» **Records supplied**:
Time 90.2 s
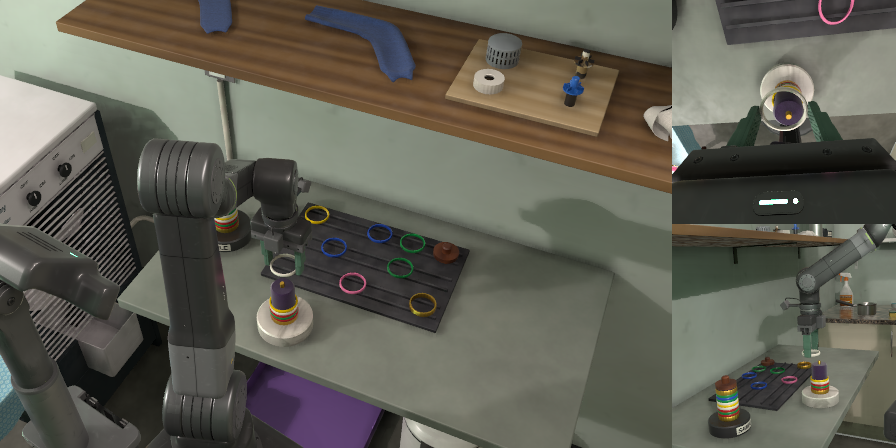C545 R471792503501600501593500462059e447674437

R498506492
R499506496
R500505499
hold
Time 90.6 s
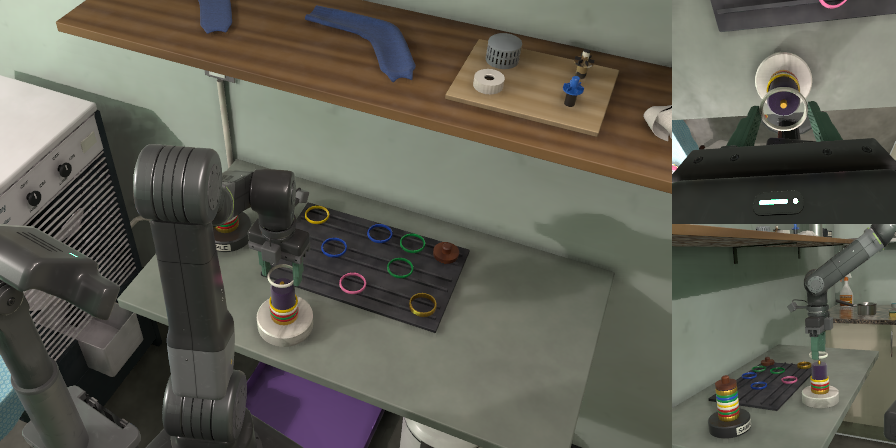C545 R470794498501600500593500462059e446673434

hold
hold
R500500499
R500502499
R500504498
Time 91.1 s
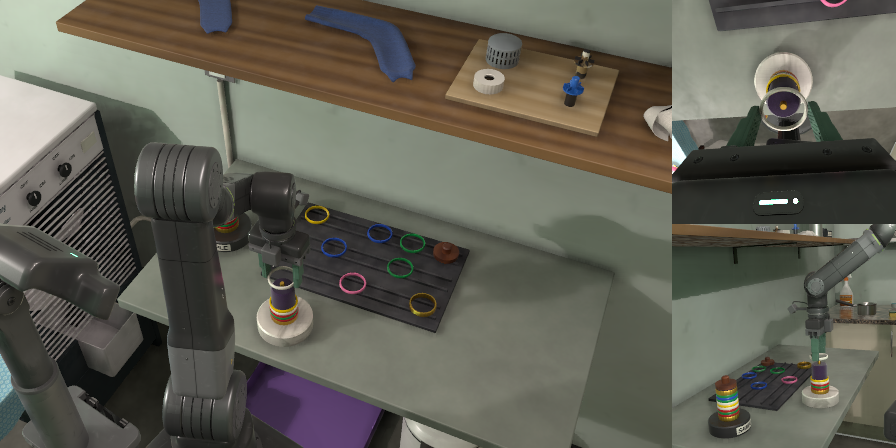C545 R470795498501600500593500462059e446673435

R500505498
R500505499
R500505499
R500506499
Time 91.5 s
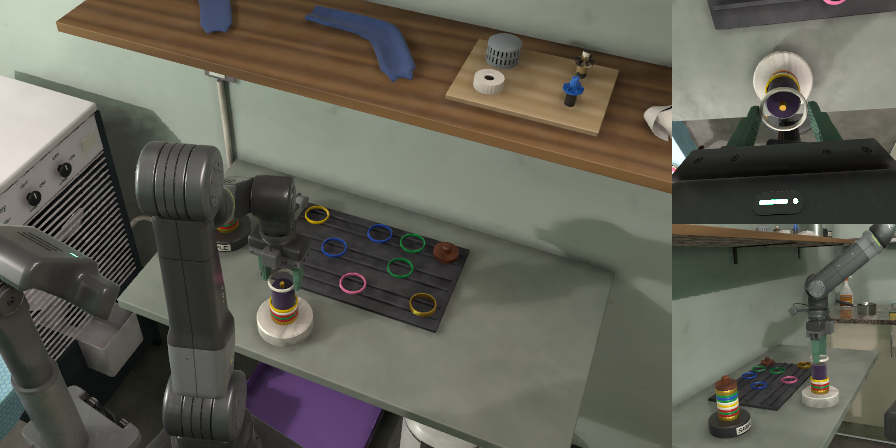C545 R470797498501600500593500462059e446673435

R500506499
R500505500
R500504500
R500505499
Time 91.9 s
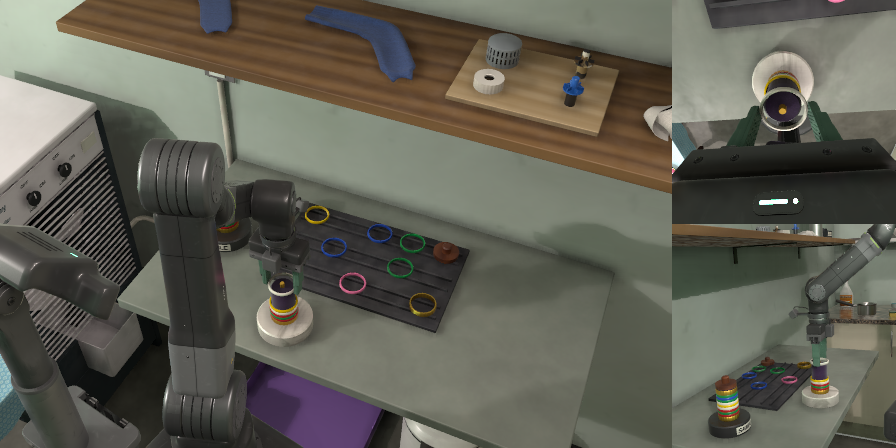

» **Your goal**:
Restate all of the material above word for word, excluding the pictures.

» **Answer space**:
Time 90.2 s
C545 R471792503501600501593500462059e447674437

R498506492
R499506496
R500505499
hold
Time 90.6 s
C545 R470794498501600500593500462059e446673434

hold
hold
R500500499
R500502499
R500504498
Time 91.1 s
C545 R470795498501600500593500462059e446673435

R500505498
R500505499
R500505499
R500506499
Time 91.5 s
C545 R470797498501600500593500462059e446673435

R500506499
R500505500
R500504500
R500505499
Time 91.9 s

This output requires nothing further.